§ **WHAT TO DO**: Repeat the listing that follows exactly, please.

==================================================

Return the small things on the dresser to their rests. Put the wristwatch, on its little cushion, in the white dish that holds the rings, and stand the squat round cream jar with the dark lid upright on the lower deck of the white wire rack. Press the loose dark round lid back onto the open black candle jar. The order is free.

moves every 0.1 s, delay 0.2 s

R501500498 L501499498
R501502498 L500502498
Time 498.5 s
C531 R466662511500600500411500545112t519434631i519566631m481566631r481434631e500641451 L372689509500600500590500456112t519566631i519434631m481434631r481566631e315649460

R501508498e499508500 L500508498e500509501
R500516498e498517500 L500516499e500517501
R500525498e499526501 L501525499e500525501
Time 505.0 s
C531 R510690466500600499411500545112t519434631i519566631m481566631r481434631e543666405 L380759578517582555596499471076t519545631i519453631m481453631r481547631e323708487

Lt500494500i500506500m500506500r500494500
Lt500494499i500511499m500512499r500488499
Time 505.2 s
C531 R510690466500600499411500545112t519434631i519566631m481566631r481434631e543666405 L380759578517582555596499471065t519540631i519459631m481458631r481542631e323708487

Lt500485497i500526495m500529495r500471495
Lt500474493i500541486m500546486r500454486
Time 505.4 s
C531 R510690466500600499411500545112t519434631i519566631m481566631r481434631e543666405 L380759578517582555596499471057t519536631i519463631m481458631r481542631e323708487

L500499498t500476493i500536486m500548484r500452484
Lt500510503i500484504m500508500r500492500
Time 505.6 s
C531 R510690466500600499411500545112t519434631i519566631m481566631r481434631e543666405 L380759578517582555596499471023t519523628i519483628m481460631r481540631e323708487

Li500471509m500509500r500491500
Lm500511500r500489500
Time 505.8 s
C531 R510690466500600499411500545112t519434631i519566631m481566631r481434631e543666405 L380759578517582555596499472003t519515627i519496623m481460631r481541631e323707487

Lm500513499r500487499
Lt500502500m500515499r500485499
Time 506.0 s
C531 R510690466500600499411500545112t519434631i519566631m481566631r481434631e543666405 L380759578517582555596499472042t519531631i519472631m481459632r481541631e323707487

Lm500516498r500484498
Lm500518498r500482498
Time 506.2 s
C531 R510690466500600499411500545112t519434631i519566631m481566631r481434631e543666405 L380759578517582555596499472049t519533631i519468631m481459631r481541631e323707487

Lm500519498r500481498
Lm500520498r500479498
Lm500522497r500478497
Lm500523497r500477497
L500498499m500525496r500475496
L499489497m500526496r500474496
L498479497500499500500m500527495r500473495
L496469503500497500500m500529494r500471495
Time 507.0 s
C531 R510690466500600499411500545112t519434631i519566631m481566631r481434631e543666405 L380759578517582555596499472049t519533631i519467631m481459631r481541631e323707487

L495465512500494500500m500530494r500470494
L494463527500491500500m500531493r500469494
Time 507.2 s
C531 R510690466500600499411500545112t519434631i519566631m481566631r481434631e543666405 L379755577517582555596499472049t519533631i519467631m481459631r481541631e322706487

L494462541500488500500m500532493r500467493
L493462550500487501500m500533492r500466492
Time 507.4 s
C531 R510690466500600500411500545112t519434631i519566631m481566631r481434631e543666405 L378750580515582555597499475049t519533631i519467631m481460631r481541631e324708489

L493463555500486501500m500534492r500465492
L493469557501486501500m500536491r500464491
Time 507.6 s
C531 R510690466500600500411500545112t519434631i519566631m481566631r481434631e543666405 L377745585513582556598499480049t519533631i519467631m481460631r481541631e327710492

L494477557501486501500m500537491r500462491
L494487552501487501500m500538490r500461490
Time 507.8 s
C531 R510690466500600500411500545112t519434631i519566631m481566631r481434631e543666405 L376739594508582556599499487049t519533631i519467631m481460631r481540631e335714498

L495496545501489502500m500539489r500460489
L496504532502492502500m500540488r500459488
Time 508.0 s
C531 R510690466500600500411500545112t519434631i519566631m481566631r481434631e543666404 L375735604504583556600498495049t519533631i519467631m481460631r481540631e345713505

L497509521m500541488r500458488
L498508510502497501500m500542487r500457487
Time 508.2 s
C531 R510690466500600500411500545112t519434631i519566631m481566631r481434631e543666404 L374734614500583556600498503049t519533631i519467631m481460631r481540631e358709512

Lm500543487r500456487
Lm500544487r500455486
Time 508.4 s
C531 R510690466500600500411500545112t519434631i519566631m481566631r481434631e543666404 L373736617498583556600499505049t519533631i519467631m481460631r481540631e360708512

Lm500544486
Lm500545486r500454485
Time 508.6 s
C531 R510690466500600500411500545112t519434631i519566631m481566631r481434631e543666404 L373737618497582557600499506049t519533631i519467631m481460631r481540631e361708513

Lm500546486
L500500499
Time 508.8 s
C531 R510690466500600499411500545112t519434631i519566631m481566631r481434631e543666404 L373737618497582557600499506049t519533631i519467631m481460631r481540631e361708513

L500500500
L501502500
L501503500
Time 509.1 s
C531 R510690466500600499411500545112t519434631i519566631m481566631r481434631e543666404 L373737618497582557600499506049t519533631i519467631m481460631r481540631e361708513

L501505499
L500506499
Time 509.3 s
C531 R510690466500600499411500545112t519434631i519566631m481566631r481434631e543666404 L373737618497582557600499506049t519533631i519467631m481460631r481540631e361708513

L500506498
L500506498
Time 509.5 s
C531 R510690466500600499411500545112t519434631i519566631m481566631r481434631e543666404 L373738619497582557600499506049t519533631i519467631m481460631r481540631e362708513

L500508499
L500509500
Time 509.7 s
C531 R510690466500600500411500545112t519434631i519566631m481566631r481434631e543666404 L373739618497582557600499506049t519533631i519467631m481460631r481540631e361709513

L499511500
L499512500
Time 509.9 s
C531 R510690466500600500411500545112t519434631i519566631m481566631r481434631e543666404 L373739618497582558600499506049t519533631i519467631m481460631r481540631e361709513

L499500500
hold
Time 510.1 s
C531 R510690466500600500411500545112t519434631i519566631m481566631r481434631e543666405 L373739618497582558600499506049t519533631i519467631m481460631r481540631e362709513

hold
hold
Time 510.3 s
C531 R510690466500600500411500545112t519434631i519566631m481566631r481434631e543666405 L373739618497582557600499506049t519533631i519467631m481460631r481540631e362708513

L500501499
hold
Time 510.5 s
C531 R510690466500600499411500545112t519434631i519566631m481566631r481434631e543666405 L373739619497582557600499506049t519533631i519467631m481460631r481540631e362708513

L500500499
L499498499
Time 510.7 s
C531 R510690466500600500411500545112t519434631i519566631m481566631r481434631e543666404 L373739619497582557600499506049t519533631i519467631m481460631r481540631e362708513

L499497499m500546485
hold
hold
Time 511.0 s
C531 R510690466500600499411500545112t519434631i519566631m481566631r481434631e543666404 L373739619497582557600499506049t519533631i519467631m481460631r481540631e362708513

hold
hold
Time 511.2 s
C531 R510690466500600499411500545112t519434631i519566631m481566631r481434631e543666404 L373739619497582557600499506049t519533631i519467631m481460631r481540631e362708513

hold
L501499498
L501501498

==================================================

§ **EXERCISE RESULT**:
Return the small things on the dresser to their rests. Put the wristwatch, on its little cushion, in the white dish that holds the rings, and stand the squat round cream jar with the dark lid upright on the lower deck of the white wire rack. Press the loose dark round lid back onto the open black candle jar. The order is free.

moves every 0.1 s, delay 0.2 s

R501500498 L501499498
R501502498 L500502498
Time 498.5 s
C531 R466662511500600500411500545112t519434631i519566631m481566631r481434631e500641451 L372689509500600500590500456112t519566631i519434631m481434631r481566631e315649460

R501508498e499508500 L500508498e500509501
R500516498e498517500 L500516499e500517501
R500525498e499526501 L501525499e500525501
Time 505.0 s
C531 R510690466500600499411500545112t519434631i519566631m481566631r481434631e543666405 L380759578517582555596499471076t519545631i519453631m481453631r481547631e323708487

Lt500494500i500506500m500506500r500494500
Lt500494499i500511499m500512499r500488499
Time 505.2 s
C531 R510690466500600499411500545112t519434631i519566631m481566631r481434631e543666405 L380759578517582555596499471065t519540631i519459631m481458631r481542631e323708487

Lt500485497i500526495m500529495r500471495
Lt500474493i500541486m500546486r500454486
Time 505.4 s
C531 R510690466500600499411500545112t519434631i519566631m481566631r481434631e543666405 L380759578517582555596499471057t519536631i519463631m481458631r481542631e323708487

L500499498t500476493i500536486m500548484r500452484
Lt500510503i500484504m500508500r500492500
Time 505.6 s
C531 R510690466500600499411500545112t519434631i519566631m481566631r481434631e543666405 L380759578517582555596499471023t519523628i519483628m481460631r481540631e323708487

Li500471509m500509500r500491500
Lm500511500r500489500
Time 505.8 s
C531 R510690466500600499411500545112t519434631i519566631m481566631r481434631e543666405 L380759578517582555596499472003t519515627i519496623m481460631r481541631e323707487

Lm500513499r500487499
Lt500502500m500515499r500485499
Time 506.0 s
C531 R510690466500600499411500545112t519434631i519566631m481566631r481434631e543666405 L380759578517582555596499472042t519531631i519472631m481459632r481541631e323707487

Lm500516498r500484498
Lm500518498r500482498
Time 506.2 s
C531 R510690466500600499411500545112t519434631i519566631m481566631r481434631e543666405 L380759578517582555596499472049t519533631i519468631m481459631r481541631e323707487

Lm500519498r500481498
Lm500520498r500479498
Lm500522497r500478497
Lm500523497r500477497
L500498499m500525496r500475496
L499489497m500526496r500474496
L498479497500499500500m500527495r500473495
L496469503500497500500m500529494r500471495
Time 507.0 s
C531 R510690466500600499411500545112t519434631i519566631m481566631r481434631e543666405 L380759578517582555596499472049t519533631i519467631m481459631r481541631e323707487

L495465512500494500500m500530494r500470494
L494463527500491500500m500531493r500469494
Time 507.2 s
C531 R510690466500600499411500545112t519434631i519566631m481566631r481434631e543666405 L379755577517582555596499472049t519533631i519467631m481459631r481541631e322706487

L494462541500488500500m500532493r500467493
L493462550500487501500m500533492r500466492
Time 507.4 s
C531 R510690466500600500411500545112t519434631i519566631m481566631r481434631e543666405 L378750580515582555597499475049t519533631i519467631m481460631r481541631e324708489

L493463555500486501500m500534492r500465492
L493469557501486501500m500536491r500464491
Time 507.6 s
C531 R510690466500600500411500545112t519434631i519566631m481566631r481434631e543666405 L377745585513582556598499480049t519533631i519467631m481460631r481541631e327710492

L494477557501486501500m500537491r500462491
L494487552501487501500m500538490r500461490
Time 507.8 s
C531 R510690466500600500411500545112t519434631i519566631m481566631r481434631e543666405 L376739594508582556599499487049t519533631i519467631m481460631r481540631e335714498

L495496545501489502500m500539489r500460489
L496504532502492502500m500540488r500459488
Time 508.0 s
C531 R510690466500600500411500545112t519434631i519566631m481566631r481434631e543666404 L375735604504583556600498495049t519533631i519467631m481460631r481540631e345713505

L497509521m500541488r500458488
L498508510502497501500m500542487r500457487
Time 508.2 s
C531 R510690466500600500411500545112t519434631i519566631m481566631r481434631e543666404 L374734614500583556600498503049t519533631i519467631m481460631r481540631e358709512

Lm500543487r500456487
Lm500544487r500455486
Time 508.4 s
C531 R510690466500600500411500545112t519434631i519566631m481566631r481434631e543666404 L373736617498583556600499505049t519533631i519467631m481460631r481540631e360708512

Lm500544486
Lm500545486r500454485
Time 508.6 s
C531 R510690466500600500411500545112t519434631i519566631m481566631r481434631e543666404 L373737618497582557600499506049t519533631i519467631m481460631r481540631e361708513

Lm500546486
L500500499
Time 508.8 s
C531 R510690466500600499411500545112t519434631i519566631m481566631r481434631e543666404 L373737618497582557600499506049t519533631i519467631m481460631r481540631e361708513

L500500500
L501502500
L501503500
Time 509.1 s
C531 R510690466500600499411500545112t519434631i519566631m481566631r481434631e543666404 L373737618497582557600499506049t519533631i519467631m481460631r481540631e361708513

L501505499
L500506499
Time 509.3 s
C531 R510690466500600499411500545112t519434631i519566631m481566631r481434631e543666404 L373737618497582557600499506049t519533631i519467631m481460631r481540631e361708513

L500506498
L500506498
Time 509.5 s
C531 R510690466500600499411500545112t519434631i519566631m481566631r481434631e543666404 L373738619497582557600499506049t519533631i519467631m481460631r481540631e362708513

L500508499
L500509500
Time 509.7 s
C531 R510690466500600500411500545112t519434631i519566631m481566631r481434631e543666404 L373739618497582557600499506049t519533631i519467631m481460631r481540631e361709513

L499511500
L499512500
Time 509.9 s
C531 R510690466500600500411500545112t519434631i519566631m481566631r481434631e543666404 L373739618497582558600499506049t519533631i519467631m481460631r481540631e361709513

L499500500
hold
Time 510.1 s
C531 R510690466500600500411500545112t519434631i519566631m481566631r481434631e543666405 L373739618497582558600499506049t519533631i519467631m481460631r481540631e362709513

hold
hold
Time 510.3 s
C531 R510690466500600500411500545112t519434631i519566631m481566631r481434631e543666405 L373739618497582557600499506049t519533631i519467631m481460631r481540631e362708513

L500501499
hold
Time 510.5 s
C531 R510690466500600499411500545112t519434631i519566631m481566631r481434631e543666405 L373739619497582557600499506049t519533631i519467631m481460631r481540631e362708513

L500500499
L499498499
Time 510.7 s
C531 R510690466500600500411500545112t519434631i519566631m481566631r481434631e543666404 L373739619497582557600499506049t519533631i519467631m481460631r481540631e362708513

L499497499m500546485
hold
hold
Time 511.0 s
C531 R510690466500600499411500545112t519434631i519566631m481566631r481434631e543666404 L373739619497582557600499506049t519533631i519467631m481460631r481540631e362708513

hold
hold
Time 511.2 s
C531 R510690466500600499411500545112t519434631i519566631m481566631r481434631e543666404 L373739619497582557600499506049t519533631i519467631m481460631r481540631e362708513

hold
L501499498
L501501498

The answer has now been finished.